A team of researchers discovered that a specific protein plays a key role in in the development of brain tumors in patients with glioblastoma, reported a study published in Nature Neuroscience.
“The fact that most patients with these brain tumors live only 16 months is just heartbreaking,” said lead study author Arezu Jahani-Asl. “Right now there is no effective treatment and that’s what drives me to study this disease.”
The researchers examined 339 brain tumor stem cell samples from patients with glioblastoma, which is resistant to chemotherapy and radiation.
Prior information led many to believe that any cancer cell could reproduce to form whole tumors, however, researchers have since learned that only a few types of cells have this ability in brain cancer. Even if 1 of these brain tumor stem cells is left behind after surgery, it could lead to the development of an entirely new tumor.

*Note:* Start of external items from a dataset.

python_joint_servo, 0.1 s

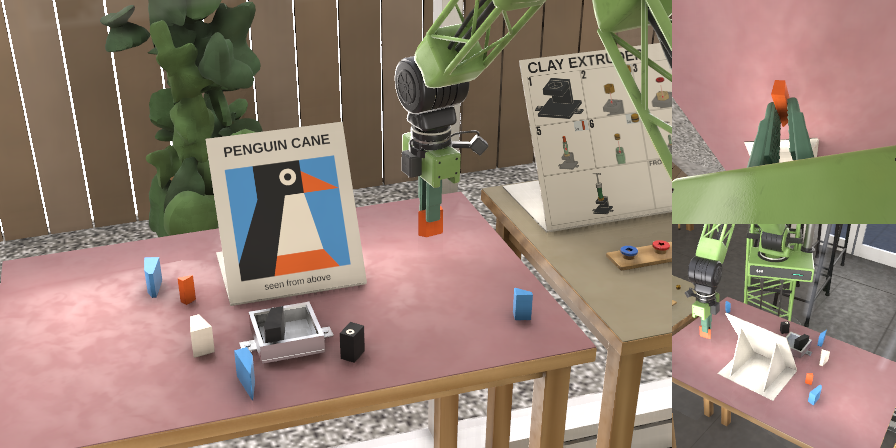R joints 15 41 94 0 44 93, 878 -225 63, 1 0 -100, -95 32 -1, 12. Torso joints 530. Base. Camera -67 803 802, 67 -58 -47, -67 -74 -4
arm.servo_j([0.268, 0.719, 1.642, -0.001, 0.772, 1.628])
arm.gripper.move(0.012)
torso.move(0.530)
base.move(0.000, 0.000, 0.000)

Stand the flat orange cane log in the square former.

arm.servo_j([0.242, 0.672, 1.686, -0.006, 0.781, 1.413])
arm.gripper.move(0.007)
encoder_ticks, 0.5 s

The results of the study found that within the tumor samples, higher Oncostatin M Receptor (OSMR) expression is associated with a faster death.
This notion was confirmed in mouse models, where mice were injected with human brain tumor stem cells with a low expression of OSMR. The results showed that 30% of these mice lived longer than those with normal OSMR expression tumor stem cells.

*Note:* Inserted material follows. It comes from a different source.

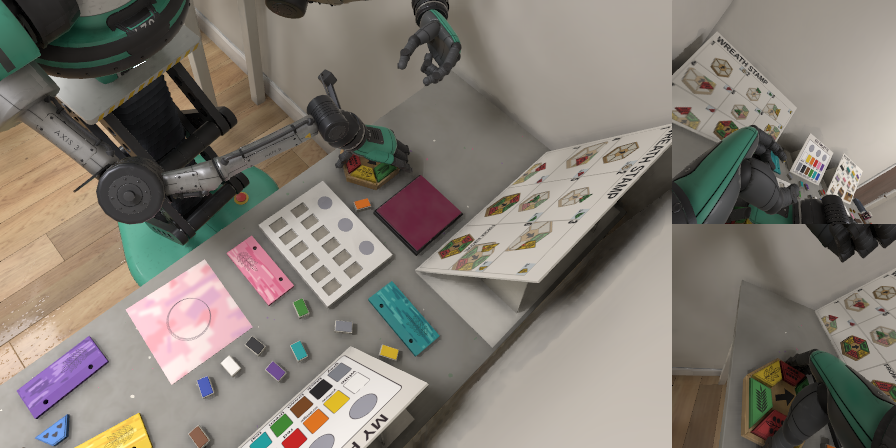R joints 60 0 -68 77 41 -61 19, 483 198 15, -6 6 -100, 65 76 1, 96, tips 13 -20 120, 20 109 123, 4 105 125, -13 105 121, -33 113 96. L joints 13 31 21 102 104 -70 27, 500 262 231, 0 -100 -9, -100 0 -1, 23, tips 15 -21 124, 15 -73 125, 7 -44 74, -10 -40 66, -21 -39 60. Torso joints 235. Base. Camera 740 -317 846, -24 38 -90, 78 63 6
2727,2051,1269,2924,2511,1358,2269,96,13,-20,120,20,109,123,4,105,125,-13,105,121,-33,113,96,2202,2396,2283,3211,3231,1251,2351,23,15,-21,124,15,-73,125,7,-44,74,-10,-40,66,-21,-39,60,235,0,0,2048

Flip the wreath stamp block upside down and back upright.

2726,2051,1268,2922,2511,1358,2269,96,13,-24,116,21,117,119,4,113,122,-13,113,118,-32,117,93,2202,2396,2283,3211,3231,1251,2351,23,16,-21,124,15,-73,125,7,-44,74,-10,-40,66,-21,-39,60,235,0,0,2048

By blocking OSMR activity in these cells, it could prevent them from forming tumors in mouse brains.
“Being able to stop tumor formation entirely was a dramatic and stunning result,” said senior co-corresponding study author, Michael Rudnicki. “It means that this protein is a key piece of the puzzle, and could be a possible target for future treatments.”
It has been known that EGFRvIII, an active form of the epidermal growth factor receptor, drove the formation of tumors in glioblastoma. However, current therapies that target this receptor have been unsuccessful.
Researchers found that EGFRvIII needs to bind with OSMR before it can send out tumor-forming signals.
The study results could lead to more effective treatments for glioblastomas, as well as other cancers with highly amplified EGFR expression, such as breast, cervical, and lung cancers.
“This study raises the exciting prospect of potential new targets for a lethal disease,” said Azad Bonni, senior co-corresponding study author. “The next step is to find small molecules or antibodies that can shut down the protein OSMR or stop it from interacting with EGFR. But any human treatment targeting this protein is years away.”